離れたところにセンターの責任者が手持無沙汰で立っていた。
 「家族に電話している最中です。」
 と、言ったが構わず生徒の前に座った。
電話を慌てて切って、私に対した。
 「いいですか、どんな理由があろうともこの学習センター内での飲酒は厳禁です。この規則を破ると、会館の借用は無理となります。つまり、全員研修を打ち切りとなって、誰も卒業できなくなります。もし、このまま指示を聞けないとなるのなら、ここを出て下さい。退学となります。」
 「本当に申し訳ありません。済みません。しかし、理由がありそれを聞いてくれますか。」
 「聞きますが、聞いたからと言って規則を曲げる訳に行かない。飲酒を止めるか。貴方はアル中ですか。」
 「アル中じゃありません。実は、この教室全体が俺を差別して阻害している。」
 それから、自分が思っていることなどを一気に吐き出した。
 「それは事実ですか。直接その人に聞いたんですか。」
 「聞いています。」
 「聞いて居るなら、その本人をここに呼んで、はっきりさせるがそれでいいか。
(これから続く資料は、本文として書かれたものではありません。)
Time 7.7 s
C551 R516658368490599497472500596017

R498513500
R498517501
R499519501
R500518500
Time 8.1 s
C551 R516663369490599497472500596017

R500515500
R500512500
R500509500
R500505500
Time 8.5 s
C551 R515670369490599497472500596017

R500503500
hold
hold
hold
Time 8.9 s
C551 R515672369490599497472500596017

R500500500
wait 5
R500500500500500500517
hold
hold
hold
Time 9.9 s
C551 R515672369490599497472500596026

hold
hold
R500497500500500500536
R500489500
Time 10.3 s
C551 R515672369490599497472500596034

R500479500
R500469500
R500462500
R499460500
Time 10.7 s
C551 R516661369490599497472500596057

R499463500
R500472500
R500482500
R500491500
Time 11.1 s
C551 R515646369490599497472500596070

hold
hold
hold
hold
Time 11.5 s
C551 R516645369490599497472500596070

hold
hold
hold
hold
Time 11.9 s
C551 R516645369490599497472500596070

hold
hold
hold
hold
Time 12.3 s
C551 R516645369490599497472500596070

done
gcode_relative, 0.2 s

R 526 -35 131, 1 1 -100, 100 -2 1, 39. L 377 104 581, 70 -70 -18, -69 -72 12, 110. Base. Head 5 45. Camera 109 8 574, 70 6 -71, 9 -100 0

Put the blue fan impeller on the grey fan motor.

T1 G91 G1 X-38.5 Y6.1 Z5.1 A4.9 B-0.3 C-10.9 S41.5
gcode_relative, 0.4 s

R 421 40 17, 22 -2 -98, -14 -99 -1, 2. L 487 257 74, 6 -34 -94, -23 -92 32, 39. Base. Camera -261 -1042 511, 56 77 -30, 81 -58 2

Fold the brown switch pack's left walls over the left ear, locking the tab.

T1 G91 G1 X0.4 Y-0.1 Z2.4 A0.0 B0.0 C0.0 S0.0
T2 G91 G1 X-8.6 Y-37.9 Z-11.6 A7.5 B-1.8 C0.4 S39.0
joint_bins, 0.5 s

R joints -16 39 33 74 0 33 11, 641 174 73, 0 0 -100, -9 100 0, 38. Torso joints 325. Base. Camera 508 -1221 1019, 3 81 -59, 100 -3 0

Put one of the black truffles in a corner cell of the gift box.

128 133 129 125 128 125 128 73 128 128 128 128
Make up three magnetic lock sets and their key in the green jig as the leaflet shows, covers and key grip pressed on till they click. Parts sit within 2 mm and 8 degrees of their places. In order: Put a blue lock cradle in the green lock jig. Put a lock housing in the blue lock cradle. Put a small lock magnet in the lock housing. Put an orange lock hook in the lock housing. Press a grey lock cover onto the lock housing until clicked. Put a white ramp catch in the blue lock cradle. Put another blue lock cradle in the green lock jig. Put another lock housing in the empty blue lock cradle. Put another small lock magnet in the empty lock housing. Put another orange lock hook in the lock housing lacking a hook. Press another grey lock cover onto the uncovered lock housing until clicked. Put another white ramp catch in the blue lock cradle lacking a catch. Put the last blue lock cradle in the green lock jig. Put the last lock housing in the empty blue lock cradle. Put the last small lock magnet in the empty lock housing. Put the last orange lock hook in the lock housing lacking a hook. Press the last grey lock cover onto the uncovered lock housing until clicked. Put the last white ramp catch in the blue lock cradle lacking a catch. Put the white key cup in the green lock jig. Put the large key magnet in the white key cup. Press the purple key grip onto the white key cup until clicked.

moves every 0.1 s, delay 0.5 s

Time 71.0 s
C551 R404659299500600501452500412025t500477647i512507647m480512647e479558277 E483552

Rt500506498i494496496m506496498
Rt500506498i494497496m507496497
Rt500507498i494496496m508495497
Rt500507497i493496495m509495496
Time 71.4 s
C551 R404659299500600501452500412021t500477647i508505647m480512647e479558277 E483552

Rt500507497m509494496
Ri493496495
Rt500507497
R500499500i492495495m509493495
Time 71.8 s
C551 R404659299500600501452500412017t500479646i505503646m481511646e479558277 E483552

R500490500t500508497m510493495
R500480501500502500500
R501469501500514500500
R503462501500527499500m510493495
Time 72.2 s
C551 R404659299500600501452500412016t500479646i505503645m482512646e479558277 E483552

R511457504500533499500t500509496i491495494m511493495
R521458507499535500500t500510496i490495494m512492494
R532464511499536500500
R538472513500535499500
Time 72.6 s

」
 「いいですよ、事実をはっきり知って下さい。そこのセンター責任者も聞いている筈です。」
 「先生、本当に聞いていますか。本当の事を言って下さい。」
 「その言葉は聞いていますが、あなたの事ではありません。別の生徒の事です。」 
 嘘言うなとか色んな事を言っていたが、アルコールはそれほど回っている風でも無かった。
突然、自分の置かれている境遇を話しだして、
 「それを何とか前のような家庭を取り戻したいんです。佐藤さんの指導を受けて、地元で自分の資産を使って一からやり直したいんです。その時に、どうしても佐藤さんのように成るにはどうしたらいいのか指導を受けながら、やって行きたいんです。その為に、ここに来たんです。辞める訳にはいかないんです。」 
 暫く、そんな話をして急に土下座をし出した。
 余りの変化に、戸惑っていたが、これほど謝っている人間の気持ちをどうしても一度は受け入れてあげたいと思い、責任者に
 「今回は、それほどアルコールの臭いを出している訳ではないので、教室に戻して授業を続けてもらって良いですか。」
 返事をしなかった。
 「それでは、補講にしますか。今日は帰って貰いますか。」
 不承不承、教室に戻って授業を継続させることにした。
 「今日の不祥事は記録をして、雇用能力開発機構に報告の準備をして下さい。我々が委託を受けているので、我々の上が無い。自己解決をしないと行けない。」
 俺を簡単に呼ぶな、と言いたかったのだ。
 こんな事が続く。1期生も一人の生徒によって、教室が破壊されてしまった。それでも、この生徒といい、結果的に定員に達した第3期の担当者の嘘つきせんと君といい、首の皮が繋がった。私もあやかりたい。